The Airline and Global Reservation Systems is a major user of flight codes to airports and airlines all over the world and will definitely attest to its importance in guiding and controlling hundreds to thousands of global flights. With about nine thousand fully operational flight codes presently used by airports and airlines, there really ought to be codes to easily identify and distinguish one from the other. Whether the airport is a domestic or international one, and the airline is a local, regional or cuts across international skies, there is a unique code that each one of them possesses and this makes it easy for airport staff, pilots and some frequent flying passengers to recognize from the hundreds of daily and weekly flight schedules they handle. Therefore flight codes comprising of both airline and airport codes are simple ideas with great importance.
Almost all flight codes are either two or three significant letters and numbers. Sometimes they are used on luggage that indicates the airports of departure and arrival with the airline’s code also attached. Apart from being used as luggage tags, these codes are also used on air tickets for airport security and check-in staff to easily make reference to. For example, in modern airports, passengers just need to check the digital monitors or screens that have been strategically positioned within the halls, to know where their next flight is heading to. Thanks to these codes which have shortened some otherwise lengthy airport names. To compare with the codes on their air tickets and boarding passes is easy to do when they have seen the information indicated with the flight codes.

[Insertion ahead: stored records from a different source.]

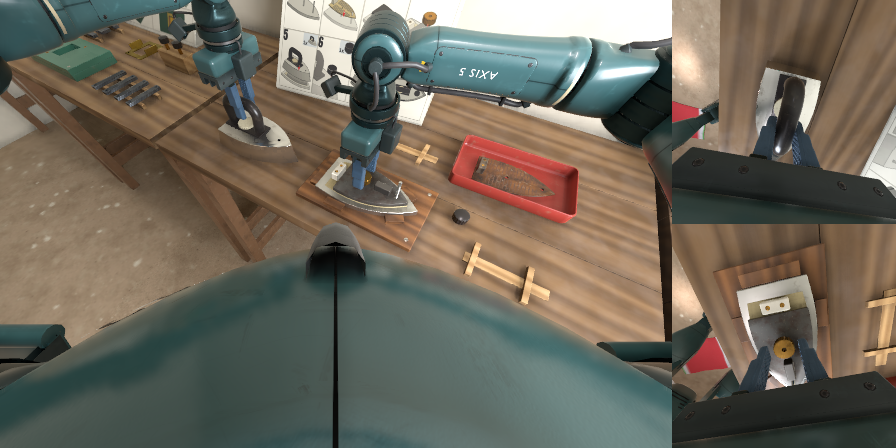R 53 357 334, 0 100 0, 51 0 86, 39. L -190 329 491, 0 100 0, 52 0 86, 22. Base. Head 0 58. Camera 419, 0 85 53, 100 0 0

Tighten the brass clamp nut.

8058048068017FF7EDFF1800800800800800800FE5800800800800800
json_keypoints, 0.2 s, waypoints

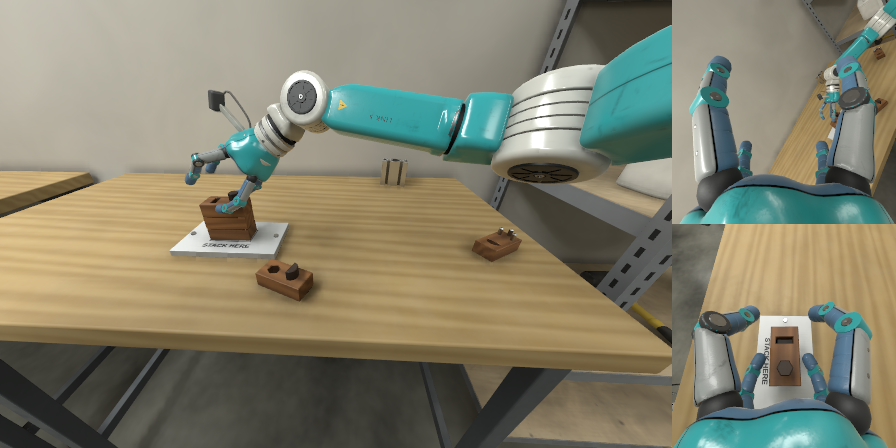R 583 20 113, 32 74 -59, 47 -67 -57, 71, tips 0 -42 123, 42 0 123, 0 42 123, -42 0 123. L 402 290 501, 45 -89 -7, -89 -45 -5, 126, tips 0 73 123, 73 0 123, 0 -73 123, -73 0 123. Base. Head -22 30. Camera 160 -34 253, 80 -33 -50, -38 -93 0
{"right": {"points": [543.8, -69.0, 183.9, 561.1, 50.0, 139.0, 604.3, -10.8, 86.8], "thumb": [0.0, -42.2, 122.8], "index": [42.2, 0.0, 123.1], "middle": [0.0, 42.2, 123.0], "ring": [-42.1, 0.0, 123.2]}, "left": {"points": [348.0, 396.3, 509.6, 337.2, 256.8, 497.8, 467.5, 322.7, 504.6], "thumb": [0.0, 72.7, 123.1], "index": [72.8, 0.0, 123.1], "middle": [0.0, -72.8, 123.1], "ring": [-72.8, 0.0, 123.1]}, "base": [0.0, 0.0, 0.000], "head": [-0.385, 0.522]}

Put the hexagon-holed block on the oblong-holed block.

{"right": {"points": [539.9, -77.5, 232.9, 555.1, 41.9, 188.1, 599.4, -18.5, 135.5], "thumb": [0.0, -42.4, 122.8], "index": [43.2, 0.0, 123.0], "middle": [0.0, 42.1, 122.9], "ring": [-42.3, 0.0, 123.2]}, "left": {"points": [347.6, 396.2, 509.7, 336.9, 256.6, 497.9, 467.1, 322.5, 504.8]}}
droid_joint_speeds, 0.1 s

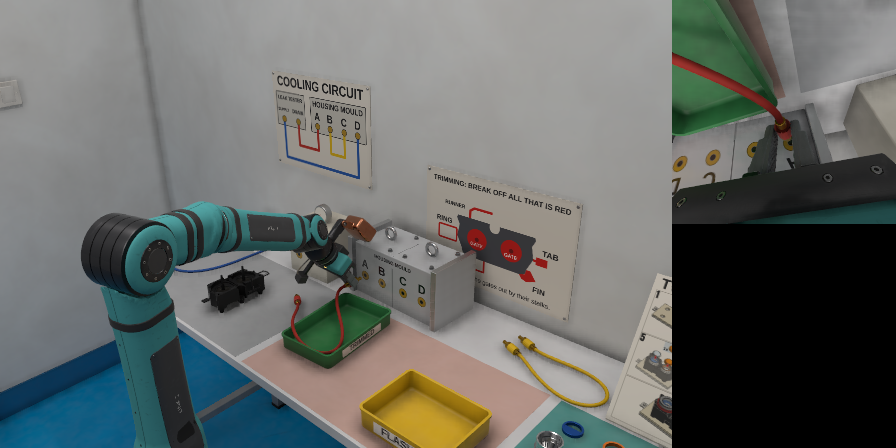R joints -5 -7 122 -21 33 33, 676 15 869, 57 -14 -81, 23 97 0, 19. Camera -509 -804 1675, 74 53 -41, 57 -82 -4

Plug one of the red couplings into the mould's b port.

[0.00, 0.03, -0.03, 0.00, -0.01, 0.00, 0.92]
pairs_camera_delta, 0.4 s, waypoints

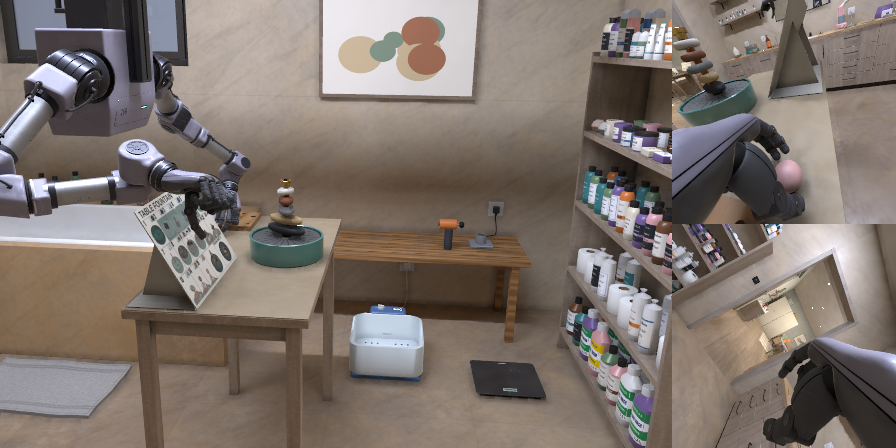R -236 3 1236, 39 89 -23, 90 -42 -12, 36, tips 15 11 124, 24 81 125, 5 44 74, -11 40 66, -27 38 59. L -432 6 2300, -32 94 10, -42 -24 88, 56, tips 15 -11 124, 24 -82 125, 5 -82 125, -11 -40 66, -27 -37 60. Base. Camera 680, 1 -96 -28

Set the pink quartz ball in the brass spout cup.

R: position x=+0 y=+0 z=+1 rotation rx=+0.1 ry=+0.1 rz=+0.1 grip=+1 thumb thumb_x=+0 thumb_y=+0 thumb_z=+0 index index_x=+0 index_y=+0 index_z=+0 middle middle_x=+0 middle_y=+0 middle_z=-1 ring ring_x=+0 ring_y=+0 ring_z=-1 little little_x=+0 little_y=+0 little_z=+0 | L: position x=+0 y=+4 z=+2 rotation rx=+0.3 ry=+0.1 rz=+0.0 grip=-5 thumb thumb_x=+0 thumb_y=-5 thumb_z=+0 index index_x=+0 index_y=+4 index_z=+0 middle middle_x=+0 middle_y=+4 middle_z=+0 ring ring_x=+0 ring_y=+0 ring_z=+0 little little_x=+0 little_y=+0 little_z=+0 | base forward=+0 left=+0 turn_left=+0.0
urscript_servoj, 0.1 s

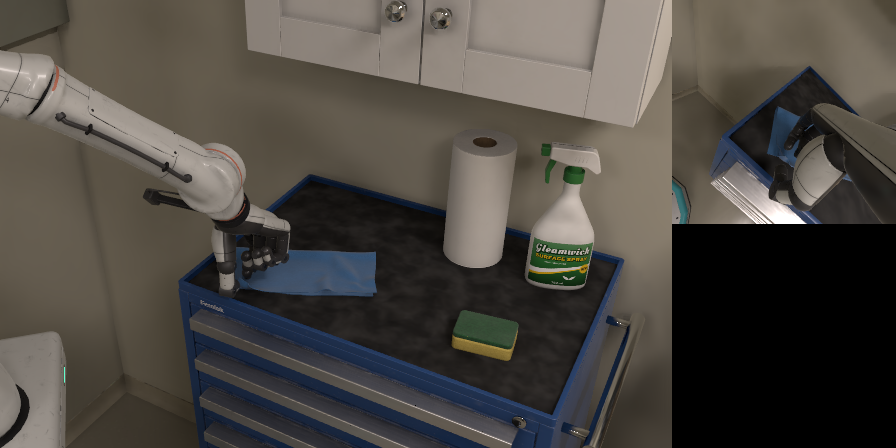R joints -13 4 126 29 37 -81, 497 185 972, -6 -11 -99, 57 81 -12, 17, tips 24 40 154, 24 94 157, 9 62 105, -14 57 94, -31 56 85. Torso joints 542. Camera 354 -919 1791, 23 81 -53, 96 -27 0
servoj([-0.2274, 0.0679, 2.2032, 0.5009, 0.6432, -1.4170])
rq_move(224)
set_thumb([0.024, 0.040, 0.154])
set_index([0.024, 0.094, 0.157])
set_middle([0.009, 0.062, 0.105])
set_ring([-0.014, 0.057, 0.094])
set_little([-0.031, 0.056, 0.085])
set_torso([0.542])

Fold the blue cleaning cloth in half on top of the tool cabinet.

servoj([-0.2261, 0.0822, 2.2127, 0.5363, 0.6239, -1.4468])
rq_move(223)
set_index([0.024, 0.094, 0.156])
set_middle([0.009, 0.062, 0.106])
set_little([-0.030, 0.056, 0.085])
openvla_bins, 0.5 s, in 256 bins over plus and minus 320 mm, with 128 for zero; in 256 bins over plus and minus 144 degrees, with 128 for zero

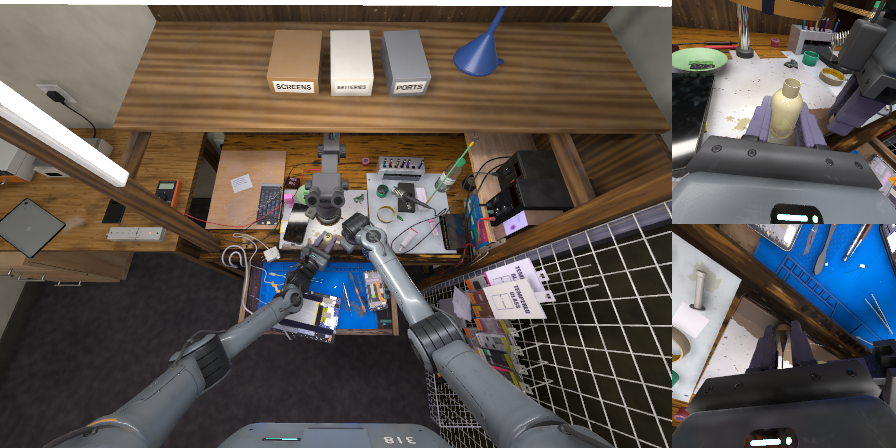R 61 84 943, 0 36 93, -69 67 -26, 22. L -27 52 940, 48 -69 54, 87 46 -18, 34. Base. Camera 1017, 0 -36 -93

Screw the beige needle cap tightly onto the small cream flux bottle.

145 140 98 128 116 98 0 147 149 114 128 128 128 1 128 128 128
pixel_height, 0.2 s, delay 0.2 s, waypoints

Flight codes carry important and valuable information that makes it easier to trace flights or track the progress of a flight but merely looking at the codes, they may not make sense to the average passenger. Because they are in their thousands, they need to be stored within each airline or airport’s database. Therefore there is a need to shorten them for stress-free reference and retrieval, even for the printing out of paper tickets. The alphabetic, alpha-numeric or codes apply to every country in the world; talking about countries which participate in global exchange of flights and is part of the International Air Transport Association (IATA). Flight codes are relatively stable and will not change significantly for a fairly long time.

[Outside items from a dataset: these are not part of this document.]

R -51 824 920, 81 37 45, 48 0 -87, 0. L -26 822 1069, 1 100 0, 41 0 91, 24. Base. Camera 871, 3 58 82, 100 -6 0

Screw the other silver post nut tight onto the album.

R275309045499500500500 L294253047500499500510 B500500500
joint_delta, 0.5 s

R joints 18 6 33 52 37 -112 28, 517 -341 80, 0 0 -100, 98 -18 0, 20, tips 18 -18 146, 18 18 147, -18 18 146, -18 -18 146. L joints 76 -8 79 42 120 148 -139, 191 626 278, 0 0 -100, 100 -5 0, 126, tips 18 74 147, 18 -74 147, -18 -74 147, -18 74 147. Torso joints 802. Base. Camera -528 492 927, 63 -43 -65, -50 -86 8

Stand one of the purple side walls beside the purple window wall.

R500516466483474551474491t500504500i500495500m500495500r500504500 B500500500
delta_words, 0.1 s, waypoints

Being an acceptable format of identification in the aviation industry, flight codes are also seen as a shorthand way of writing the entire name of an airport or airline; and a short form of making reference to an airline as well. Singapore’s Changi Airport can comfortably be called SIN. Tourists to the desert city of Dubai’s International Airport usually refer to it as DBX while Lagos’ Murtala International Airport in Nigeria is mostly pronounced by expatriate travelers to the country as LOS. Among airlines, it is not uncommon to find any two or three of the airline’s names being used as part of its flight code. There are many other airports and airlines around the world which carry their own distinct brand nickname which is also their flight code. Strictly speaking, it conforms to the growing pattern of globalization involving almost all spheres of endeavor, and in which the world is tending to.
Other types of codes which apply to flights are promotional codes. Also called flight coupon codes, these are just the rebates or discounts given to passengers by airlines or travel agents to encourage their patronage. Flight coupon codes can be got from different ways especially through early flight booking. In a situation where a passenger does not have enough to pay for a one-way or return flight ticket, the best thing to do is to look for a cheap discount offer as there will always be one; except if the destination is not too popular among airline routes. There may also be rewards as coupon codes for passengers who refer others to an airline or Travel Company, and these codes do reduce the overall cost of a flight ticket. Great discounts on airfares abound and are made available to passengers who are smart enough to strike the deals when the iron is still hot.